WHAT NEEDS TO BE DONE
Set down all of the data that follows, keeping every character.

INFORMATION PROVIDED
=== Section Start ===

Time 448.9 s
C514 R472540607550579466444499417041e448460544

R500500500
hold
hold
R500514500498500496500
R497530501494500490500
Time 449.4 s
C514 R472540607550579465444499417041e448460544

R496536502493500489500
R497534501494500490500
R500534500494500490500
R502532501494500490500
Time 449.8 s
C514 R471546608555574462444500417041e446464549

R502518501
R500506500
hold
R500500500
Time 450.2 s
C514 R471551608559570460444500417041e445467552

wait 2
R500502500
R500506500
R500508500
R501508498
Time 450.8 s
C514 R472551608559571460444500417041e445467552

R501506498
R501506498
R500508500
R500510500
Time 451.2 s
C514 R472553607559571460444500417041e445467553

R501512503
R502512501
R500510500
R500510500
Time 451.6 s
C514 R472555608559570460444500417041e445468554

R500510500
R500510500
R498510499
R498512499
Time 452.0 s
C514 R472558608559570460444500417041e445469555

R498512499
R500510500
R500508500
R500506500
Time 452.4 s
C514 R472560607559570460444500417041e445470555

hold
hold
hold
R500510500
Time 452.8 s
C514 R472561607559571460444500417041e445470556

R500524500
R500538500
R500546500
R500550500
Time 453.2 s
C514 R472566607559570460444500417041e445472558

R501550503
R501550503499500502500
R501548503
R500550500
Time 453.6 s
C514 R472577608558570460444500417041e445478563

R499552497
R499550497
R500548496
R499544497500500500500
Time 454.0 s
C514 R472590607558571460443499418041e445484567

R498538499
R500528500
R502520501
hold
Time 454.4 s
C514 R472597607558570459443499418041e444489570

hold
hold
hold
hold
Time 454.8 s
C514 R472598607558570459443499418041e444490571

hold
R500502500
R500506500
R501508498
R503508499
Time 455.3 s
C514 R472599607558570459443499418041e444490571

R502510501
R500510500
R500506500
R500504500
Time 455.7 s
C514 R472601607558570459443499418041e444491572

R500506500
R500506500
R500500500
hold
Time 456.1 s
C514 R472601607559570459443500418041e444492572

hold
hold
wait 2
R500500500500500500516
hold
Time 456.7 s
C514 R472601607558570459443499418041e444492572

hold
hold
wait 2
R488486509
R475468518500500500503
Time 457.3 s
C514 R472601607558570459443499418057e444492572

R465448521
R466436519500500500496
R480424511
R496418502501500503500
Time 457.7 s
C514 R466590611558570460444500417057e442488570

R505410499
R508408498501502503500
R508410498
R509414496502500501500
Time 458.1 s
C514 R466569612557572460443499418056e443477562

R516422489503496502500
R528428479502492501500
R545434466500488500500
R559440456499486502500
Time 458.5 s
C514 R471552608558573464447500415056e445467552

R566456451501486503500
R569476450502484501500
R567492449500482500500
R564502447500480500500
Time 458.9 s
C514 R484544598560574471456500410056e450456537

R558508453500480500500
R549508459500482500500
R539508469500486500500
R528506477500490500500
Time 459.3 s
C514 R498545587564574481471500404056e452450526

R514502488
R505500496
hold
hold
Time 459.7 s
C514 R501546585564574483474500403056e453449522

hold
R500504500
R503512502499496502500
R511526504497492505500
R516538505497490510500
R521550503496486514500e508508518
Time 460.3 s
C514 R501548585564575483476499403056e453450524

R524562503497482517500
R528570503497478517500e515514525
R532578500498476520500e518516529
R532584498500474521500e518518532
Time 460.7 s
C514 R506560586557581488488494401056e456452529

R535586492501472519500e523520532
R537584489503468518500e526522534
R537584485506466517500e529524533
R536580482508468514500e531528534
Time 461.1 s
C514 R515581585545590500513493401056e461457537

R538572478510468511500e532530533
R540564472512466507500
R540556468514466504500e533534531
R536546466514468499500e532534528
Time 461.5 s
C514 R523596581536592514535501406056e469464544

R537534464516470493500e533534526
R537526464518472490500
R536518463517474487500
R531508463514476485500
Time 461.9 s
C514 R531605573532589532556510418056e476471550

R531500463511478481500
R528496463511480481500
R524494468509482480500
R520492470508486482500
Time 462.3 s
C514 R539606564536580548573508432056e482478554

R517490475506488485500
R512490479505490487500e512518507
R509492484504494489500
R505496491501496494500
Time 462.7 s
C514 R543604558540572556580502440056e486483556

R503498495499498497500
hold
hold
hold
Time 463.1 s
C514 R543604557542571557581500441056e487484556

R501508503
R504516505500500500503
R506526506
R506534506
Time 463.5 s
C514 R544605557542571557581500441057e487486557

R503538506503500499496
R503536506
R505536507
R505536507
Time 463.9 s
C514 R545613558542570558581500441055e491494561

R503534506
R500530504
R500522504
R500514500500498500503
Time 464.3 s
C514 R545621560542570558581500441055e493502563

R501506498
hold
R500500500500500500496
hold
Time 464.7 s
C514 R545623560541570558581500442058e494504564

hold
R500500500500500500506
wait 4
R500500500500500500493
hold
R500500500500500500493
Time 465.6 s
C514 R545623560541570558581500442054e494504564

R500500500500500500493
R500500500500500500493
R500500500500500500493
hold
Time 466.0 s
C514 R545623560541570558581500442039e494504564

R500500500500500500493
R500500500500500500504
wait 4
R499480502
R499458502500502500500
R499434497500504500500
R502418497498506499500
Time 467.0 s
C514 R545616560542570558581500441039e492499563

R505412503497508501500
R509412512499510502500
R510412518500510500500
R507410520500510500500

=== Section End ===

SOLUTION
Time 448.9 s
C514 R472540607550579466444499417041e448460544

R500500500
hold
hold
R500514500498500496500
R497530501494500490500
Time 449.4 s
C514 R472540607550579465444499417041e448460544

R496536502493500489500
R497534501494500490500
R500534500494500490500
R502532501494500490500
Time 449.8 s
C514 R471546608555574462444500417041e446464549

R502518501
R500506500
hold
R500500500
Time 450.2 s
C514 R471551608559570460444500417041e445467552

wait 2
R500502500
R500506500
R500508500
R501508498
Time 450.8 s
C514 R472551608559571460444500417041e445467552

R501506498
R501506498
R500508500
R500510500
Time 451.2 s
C514 R472553607559571460444500417041e445467553

R501512503
R502512501
R500510500
R500510500
Time 451.6 s
C514 R472555608559570460444500417041e445468554

R500510500
R500510500
R498510499
R498512499
Time 452.0 s
C514 R472558608559570460444500417041e445469555

R498512499
R500510500
R500508500
R500506500
Time 452.4 s
C514 R472560607559570460444500417041e445470555

hold
hold
hold
R500510500
Time 452.8 s
C514 R472561607559571460444500417041e445470556

R500524500
R500538500
R500546500
R500550500
Time 453.2 s
C514 R472566607559570460444500417041e445472558

R501550503
R501550503499500502500
R501548503
R500550500
Time 453.6 s
C514 R472577608558570460444500417041e445478563

R499552497
R499550497
R500548496
R499544497500500500500
Time 454.0 s
C514 R472590607558571460443499418041e445484567

R498538499
R500528500
R502520501
hold
Time 454.4 s
C514 R472597607558570459443499418041e444489570

hold
hold
hold
hold
Time 454.8 s
C514 R472598607558570459443499418041e444490571

hold
R500502500
R500506500
R501508498
R503508499
Time 455.3 s
C514 R472599607558570459443499418041e444490571

R502510501
R500510500
R500506500
R500504500
Time 455.7 s
C514 R472601607558570459443499418041e444491572

R500506500
R500506500
R500500500
hold
Time 456.1 s
C514 R472601607559570459443500418041e444492572

hold
hold
wait 2
R500500500500500500516
hold
Time 456.7 s
C514 R472601607558570459443499418041e444492572

hold
hold
wait 2
R488486509
R475468518500500500503
Time 457.3 s
C514 R472601607558570459443499418057e444492572

R465448521
R466436519500500500496
R480424511
R496418502501500503500
Time 457.7 s
C514 R466590611558570460444500417057e442488570

R505410499
R508408498501502503500
R508410498
R509414496502500501500
Time 458.1 s
C514 R466569612557572460443499418056e443477562

R516422489503496502500
R528428479502492501500
R545434466500488500500
R559440456499486502500
Time 458.5 s
C514 R471552608558573464447500415056e445467552

R566456451501486503500
R569476450502484501500
R567492449500482500500
R564502447500480500500
Time 458.9 s
C514 R484544598560574471456500410056e450456537

R558508453500480500500
R549508459500482500500
R539508469500486500500
R528506477500490500500
Time 459.3 s
C514 R498545587564574481471500404056e452450526

R514502488
R505500496
hold
hold
Time 459.7 s
C514 R501546585564574483474500403056e453449522

hold
R500504500
R503512502499496502500
R511526504497492505500
R516538505497490510500
R521550503496486514500e508508518
Time 460.3 s
C514 R501548585564575483476499403056e453450524

R524562503497482517500
R528570503497478517500e515514525
R532578500498476520500e518516529
R532584498500474521500e518518532
Time 460.7 s
C514 R506560586557581488488494401056e456452529

R535586492501472519500e523520532
R537584489503468518500e526522534
R537584485506466517500e529524533
R536580482508468514500e531528534
Time 461.1 s
C514 R515581585545590500513493401056e461457537

R538572478510468511500e532530533
R540564472512466507500
R540556468514466504500e533534531
R536546466514468499500e532534528
Time 461.5 s
C514 R523596581536592514535501406056e469464544

R537534464516470493500e533534526
R537526464518472490500
R536518463517474487500
R531508463514476485500
Time 461.9 s
C514 R531605573532589532556510418056e476471550

R531500463511478481500
R528496463511480481500
R524494468509482480500
R520492470508486482500
Time 462.3 s
C514 R539606564536580548573508432056e482478554

R517490475506488485500
R512490479505490487500e512518507
R509492484504494489500
R505496491501496494500
Time 462.7 s
C514 R543604558540572556580502440056e486483556

R503498495499498497500
hold
hold
hold
Time 463.1 s
C514 R543604557542571557581500441056e487484556

R501508503
R504516505500500500503
R506526506
R506534506
Time 463.5 s
C514 R544605557542571557581500441057e487486557

R503538506503500499496
R503536506
R505536507
R505536507
Time 463.9 s
C514 R545613558542570558581500441055e491494561

R503534506
R500530504
R500522504
R500514500500498500503
Time 464.3 s
C514 R545621560542570558581500441055e493502563

R501506498
hold
R500500500500500500496
hold
Time 464.7 s
C514 R545623560541570558581500442058e494504564

hold
R500500500500500500506
wait 4
R500500500500500500493
hold
R500500500500500500493
Time 465.6 s
C514 R545623560541570558581500442054e494504564

R500500500500500500493
R500500500500500500493
R500500500500500500493
hold
Time 466.0 s
C514 R545623560541570558581500442039e494504564

R500500500500500500493
R500500500500500500504
wait 4
R499480502
R499458502500502500500
R499434497500504500500
R502418497498506499500
Time 467.0 s
C514 R545616560542570558581500441039e492499563

R505412503497508501500
R509412512499510502500
R510412518500510500500
R507410520500510500500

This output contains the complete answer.